Горби-дрим - стр. 16
«Нам помогли». Есть много эмигрантских историков и писателей, да и не только эмигрантских, которые до сих пор, хотя прошло уже тридцать лет, и вообще-то можно было бы сделать какие-нибудь выводы, уверены, что большевикам помогли немцы. Никто почему-то не спрашивает, что если немцы были такие умные, то почему они не помогли себе самим, и почему им достался Версальский мир и Веймар, а молодая советская республика от крушения немцев никак не пострадала, а совсем даже наоборот. Эмигрантские историки на это отвечают, и советские историки их в этом с удовольствием поддерживают, что все дело оказалось в политической дальновидности Ленина, в его гении, но при всем уважении к Владимиру Ильичу – слишком несоразмерен его гений тому, что случилось с Россией. «Слишком несоразмерен», – Сталин так и сказал, и посмотрел на портрет Ленина, как будто обращался именно к портрету. Нет, не в Ленине дело и даже не в немцах. Война – да, война в судьбе России сыграла роковую роль, но какую именно – этого никто никогда не поймет, и, может быть даже, это и хорошо, что никто не поймет, потому что если бы все всё понимали, ничего хорошего из этого не вышло бы.
Сталин говорил то с сильным акцентом, то совсем без него; в Привольном был один учитель, бывший ссыльный из Ленинграда, над которым все смеялись, потому что он говорил «кура», имея в виду курицу – у учителя была странная по привольненским меркам речь, очень твердое «г», очень твердое «в» (у южан чаще было «у» – «заутра», «у субботу»), в слове «что» он произносил «ч», не «ш», и вообще его речь была для всех эталоном настоящей русской речи, потому что по поводу своих речевых особенностей южане, в общем, все понимают и все свои недостатки знают. И вот на эту ленинградскую, абсолютную речь Сталин несколько раз по мере своего монолога срывался, как будто внутри него борются двое – один грузин, сын сапожника, а второй неизвестно кто, может, даже царь. Это было странно.
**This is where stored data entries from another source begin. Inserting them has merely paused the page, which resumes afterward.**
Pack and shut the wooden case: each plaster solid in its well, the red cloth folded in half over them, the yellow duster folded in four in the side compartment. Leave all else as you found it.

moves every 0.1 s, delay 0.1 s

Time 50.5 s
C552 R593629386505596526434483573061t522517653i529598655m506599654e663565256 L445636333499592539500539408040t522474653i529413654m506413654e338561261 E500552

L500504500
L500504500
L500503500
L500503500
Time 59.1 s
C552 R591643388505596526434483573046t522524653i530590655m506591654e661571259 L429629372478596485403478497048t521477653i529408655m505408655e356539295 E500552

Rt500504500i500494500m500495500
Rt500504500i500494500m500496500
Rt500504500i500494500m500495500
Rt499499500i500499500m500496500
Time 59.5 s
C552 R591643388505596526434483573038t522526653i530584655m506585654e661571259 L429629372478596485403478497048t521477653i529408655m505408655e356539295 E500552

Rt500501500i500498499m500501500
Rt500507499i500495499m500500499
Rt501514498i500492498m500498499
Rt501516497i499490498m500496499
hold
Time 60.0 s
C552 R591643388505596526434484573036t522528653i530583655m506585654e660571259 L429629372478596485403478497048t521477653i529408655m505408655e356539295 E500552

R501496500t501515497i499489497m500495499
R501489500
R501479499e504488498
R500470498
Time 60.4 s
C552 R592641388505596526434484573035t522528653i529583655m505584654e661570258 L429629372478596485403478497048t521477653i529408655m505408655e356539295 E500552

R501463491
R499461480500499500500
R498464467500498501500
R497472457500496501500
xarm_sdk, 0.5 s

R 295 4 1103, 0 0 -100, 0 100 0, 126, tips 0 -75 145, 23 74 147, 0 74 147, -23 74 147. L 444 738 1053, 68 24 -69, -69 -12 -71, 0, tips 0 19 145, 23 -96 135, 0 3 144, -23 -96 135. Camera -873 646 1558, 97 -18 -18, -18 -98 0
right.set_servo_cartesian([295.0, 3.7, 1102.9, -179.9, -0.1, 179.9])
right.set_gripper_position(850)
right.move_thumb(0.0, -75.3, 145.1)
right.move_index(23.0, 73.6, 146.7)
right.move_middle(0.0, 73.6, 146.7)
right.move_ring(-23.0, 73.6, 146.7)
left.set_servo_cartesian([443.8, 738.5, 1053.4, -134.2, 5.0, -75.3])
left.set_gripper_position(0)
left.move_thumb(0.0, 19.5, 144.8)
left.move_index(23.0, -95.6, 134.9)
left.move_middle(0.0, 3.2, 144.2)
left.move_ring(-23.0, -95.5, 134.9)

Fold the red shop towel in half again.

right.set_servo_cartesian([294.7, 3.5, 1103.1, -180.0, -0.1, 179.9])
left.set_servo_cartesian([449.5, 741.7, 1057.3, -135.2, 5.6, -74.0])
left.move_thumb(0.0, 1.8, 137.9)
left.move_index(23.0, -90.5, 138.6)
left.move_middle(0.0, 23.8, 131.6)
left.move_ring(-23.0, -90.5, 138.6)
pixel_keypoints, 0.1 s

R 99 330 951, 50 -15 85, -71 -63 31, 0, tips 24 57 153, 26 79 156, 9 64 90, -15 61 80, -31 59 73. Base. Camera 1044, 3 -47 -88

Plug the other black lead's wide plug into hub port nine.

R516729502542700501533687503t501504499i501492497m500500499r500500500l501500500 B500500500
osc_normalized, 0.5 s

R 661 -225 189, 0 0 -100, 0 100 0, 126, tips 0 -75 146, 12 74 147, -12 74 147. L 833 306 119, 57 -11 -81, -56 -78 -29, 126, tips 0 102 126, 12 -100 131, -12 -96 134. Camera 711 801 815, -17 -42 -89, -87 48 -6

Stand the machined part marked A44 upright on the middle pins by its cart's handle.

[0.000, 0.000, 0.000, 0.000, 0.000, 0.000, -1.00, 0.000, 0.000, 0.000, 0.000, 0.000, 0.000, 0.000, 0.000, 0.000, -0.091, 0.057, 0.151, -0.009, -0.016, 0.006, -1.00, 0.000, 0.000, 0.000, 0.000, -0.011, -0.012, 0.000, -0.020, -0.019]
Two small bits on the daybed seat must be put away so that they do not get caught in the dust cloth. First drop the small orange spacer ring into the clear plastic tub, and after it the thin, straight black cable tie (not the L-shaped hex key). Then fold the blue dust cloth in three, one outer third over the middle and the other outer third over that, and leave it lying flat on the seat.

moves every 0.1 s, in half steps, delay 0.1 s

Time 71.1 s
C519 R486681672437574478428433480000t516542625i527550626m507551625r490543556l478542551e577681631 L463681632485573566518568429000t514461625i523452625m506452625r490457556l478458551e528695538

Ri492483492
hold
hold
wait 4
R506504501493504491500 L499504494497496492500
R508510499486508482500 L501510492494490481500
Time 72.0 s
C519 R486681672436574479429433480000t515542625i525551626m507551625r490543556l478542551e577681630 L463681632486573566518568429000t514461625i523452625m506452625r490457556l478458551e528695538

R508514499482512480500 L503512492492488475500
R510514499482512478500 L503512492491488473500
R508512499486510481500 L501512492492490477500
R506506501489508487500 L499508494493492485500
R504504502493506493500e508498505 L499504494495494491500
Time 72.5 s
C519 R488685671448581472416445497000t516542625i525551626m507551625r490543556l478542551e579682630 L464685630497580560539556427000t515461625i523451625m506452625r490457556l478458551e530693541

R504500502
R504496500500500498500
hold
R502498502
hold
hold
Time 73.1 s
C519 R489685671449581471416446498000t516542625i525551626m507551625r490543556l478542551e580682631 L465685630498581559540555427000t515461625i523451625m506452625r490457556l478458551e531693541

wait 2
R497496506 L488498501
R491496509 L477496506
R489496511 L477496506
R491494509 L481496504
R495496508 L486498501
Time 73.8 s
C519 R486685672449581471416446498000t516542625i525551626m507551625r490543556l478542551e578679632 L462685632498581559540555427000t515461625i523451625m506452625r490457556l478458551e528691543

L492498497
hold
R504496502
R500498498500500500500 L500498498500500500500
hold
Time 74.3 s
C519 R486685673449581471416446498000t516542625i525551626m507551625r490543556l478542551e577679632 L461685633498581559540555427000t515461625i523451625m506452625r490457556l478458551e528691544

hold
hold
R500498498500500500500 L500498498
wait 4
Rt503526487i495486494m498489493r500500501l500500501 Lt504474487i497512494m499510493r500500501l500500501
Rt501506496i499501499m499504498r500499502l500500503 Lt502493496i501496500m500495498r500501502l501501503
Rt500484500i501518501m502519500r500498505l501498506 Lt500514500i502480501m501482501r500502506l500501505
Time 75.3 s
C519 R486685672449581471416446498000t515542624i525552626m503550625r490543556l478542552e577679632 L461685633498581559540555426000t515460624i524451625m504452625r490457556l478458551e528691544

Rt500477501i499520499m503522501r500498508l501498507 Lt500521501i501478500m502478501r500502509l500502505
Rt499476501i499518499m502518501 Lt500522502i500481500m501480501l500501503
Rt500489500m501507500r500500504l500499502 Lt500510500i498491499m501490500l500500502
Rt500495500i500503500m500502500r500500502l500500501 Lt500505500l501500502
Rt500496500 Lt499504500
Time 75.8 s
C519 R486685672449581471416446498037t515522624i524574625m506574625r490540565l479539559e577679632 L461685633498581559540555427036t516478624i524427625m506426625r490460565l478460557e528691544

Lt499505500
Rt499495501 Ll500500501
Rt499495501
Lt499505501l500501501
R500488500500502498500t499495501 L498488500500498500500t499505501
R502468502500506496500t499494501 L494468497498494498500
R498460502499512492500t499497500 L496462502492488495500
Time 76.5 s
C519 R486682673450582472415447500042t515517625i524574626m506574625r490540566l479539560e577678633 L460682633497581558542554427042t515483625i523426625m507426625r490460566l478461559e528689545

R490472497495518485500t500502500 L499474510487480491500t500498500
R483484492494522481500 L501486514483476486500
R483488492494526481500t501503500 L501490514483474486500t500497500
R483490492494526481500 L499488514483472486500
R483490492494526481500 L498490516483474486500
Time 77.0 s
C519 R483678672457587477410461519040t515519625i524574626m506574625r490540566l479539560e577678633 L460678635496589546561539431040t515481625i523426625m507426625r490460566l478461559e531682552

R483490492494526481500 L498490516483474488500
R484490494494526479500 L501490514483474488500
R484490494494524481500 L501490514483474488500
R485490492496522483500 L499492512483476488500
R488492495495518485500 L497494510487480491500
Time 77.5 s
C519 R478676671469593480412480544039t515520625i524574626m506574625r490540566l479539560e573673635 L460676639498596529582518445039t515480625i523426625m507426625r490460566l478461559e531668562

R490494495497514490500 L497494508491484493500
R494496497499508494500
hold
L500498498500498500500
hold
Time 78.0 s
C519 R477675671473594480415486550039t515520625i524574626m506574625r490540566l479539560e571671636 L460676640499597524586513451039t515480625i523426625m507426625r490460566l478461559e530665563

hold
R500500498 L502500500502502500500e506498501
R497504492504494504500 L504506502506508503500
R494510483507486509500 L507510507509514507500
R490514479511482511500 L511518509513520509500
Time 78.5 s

Сталин продолжал: война заканчивалась, победители готовились перекраивать карту мира и уже довольно точно представляли себе, каким будет мир по итогам войны. В королевских и президентских дворцах, генеральных штабах и военных министерствах люди сидели очень неглупые, и кроме понятной предпобедной эйфории к концу шестнадцатого года ими овладело еще одно, пожалуй, даже более весомое чувство – страх. Центральные державы обрекали себя на унижение, победитель в том числе и унижения от них добивался, но победитель знал, что если униженного не добить, он когда-нибудь встанет и тебе отомстит. И если от какой-нибудь страны и можно было отмахнуться – мсти, мол, я тебя и не замечу, то по поводу центральных империй все было просто: даже если от них останется полтора хутора, эти полтора хутора будут жить мыслью о реванше и когда-нибудь обязательно его добьются. Потому что есть народы малые, есть средние, а есть великие. Великий народ – это не тот, у которого большая численность населения, а тот, кто создал аристократическую элиту, давшую миру образцы особых достижений в области науки или культуры. И к этим великим народам нужно относиться уважительно. Если их обижать, то могут быть очень плохие последствия.